In an economy-related ministers’ meeting held in Seoul, the government endorsed the plan to give higher tax rewards and research and development incentives to the service sector in a way that transforms the nation’s manufacturing-oriented economy.

Deputy Finance Minister Lee Chan-woo holds a media briefing on July 5. Deputy Finance Minister Lee Chan-woo holds a media briefing on July 5.

“The manufacturing industry, which has led South Korea‘s economic development in the past, sees its role weakening in terms of economic growth and employment,” Deputy Finance Minister Lee Chan-woo said in a media briefing.

“Now we have to bolster the fast-growing service industry in a bid to seek a new growth engine and increase the country’s job-creating capability.”

Asia’s fourth-largest economy seems to have entered a downside cycle as its growth rate has remained around 2-3 percent over the past few years, compared with some 4-5 percent growth in the 2000s.

Its exports, the key economic driver, have posted a record 18th month consecutive drop since the first month of last year amid waning global demand.

As a result, South Korea’s manufacturing sector, directly affected by exports, accounts for nearly 30 percent of the country‘s gross domestic product during the 2010-2015 period. But its employment rate hovers around 17 percent in recent years, lagging far behind its GDP contribution.

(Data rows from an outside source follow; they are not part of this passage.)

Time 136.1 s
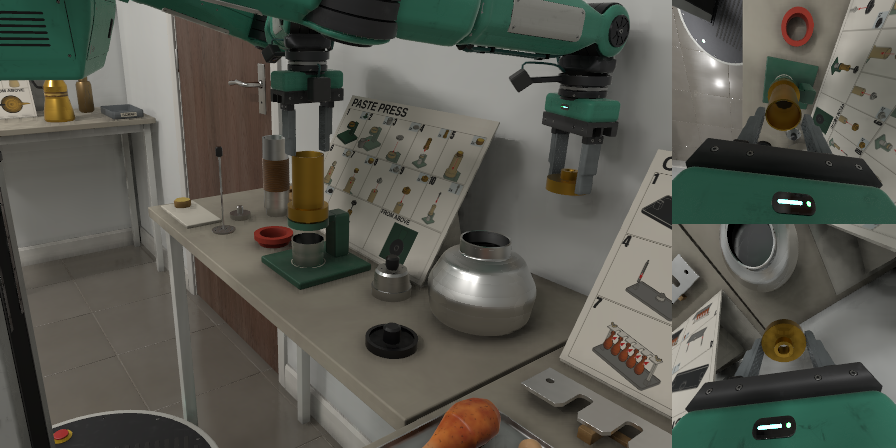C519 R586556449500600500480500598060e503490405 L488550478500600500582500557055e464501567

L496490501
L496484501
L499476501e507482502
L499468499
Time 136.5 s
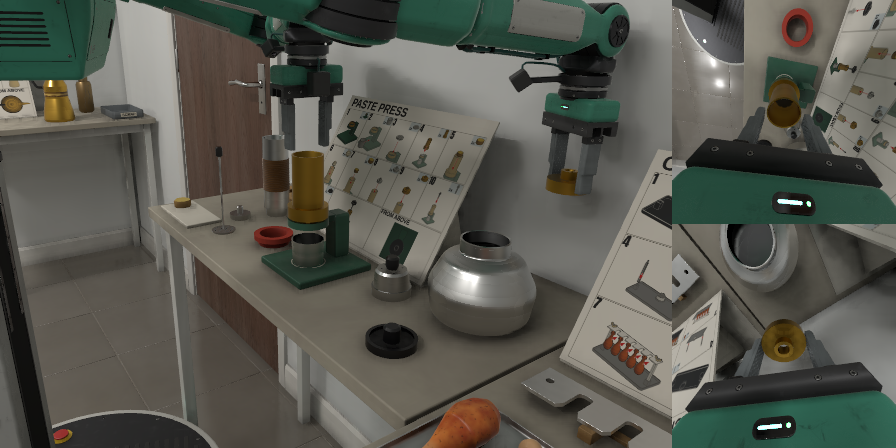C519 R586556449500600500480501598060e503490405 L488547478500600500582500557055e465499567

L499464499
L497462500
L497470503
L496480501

The service industry, on the other hand, has been strengthening its presence in the economy, hiring 70 percent of the country’s total workforce in 2015.

But it accounted for 60 percent of the country‘s total added value, due to poor labor productivity in the service sector.

“The plan is aimed at creating a service-oriented industry, promoting the service-manufacturing convergence and supporting potential sectors,” said Lee. “We expect it will create an additional 250,000 new jobs in the service sector by 2020.”

The government said it will upgrade the service industry’s labor productivity, currently amounting to US$47,000 per person, to $58,600, the average level of the Organization for Economic Cooperation and Development, by 2020, by giving higher tax breaks and lifting unnecessary regulations.

Under the latest plan, the government will revise the current tax codes that give preferential treatment to exporting manufacturing companies and grant service firms equal tax benefits in accordance with the number of employees and research and development projects.

State-run policy lenders, like the Korea Development Bank, will expand their support fund for the service industry to 54 trillion won (US$47 billion) by 2020 from 39 trillion won in 2015.

The government will remove legal and administrative barriers to help seven selected service sectors, including medical, contents, finance and logistics, expand their business in areas like telemedicine services, internet-only banks and drone delivery services, according to the Finance Ministry.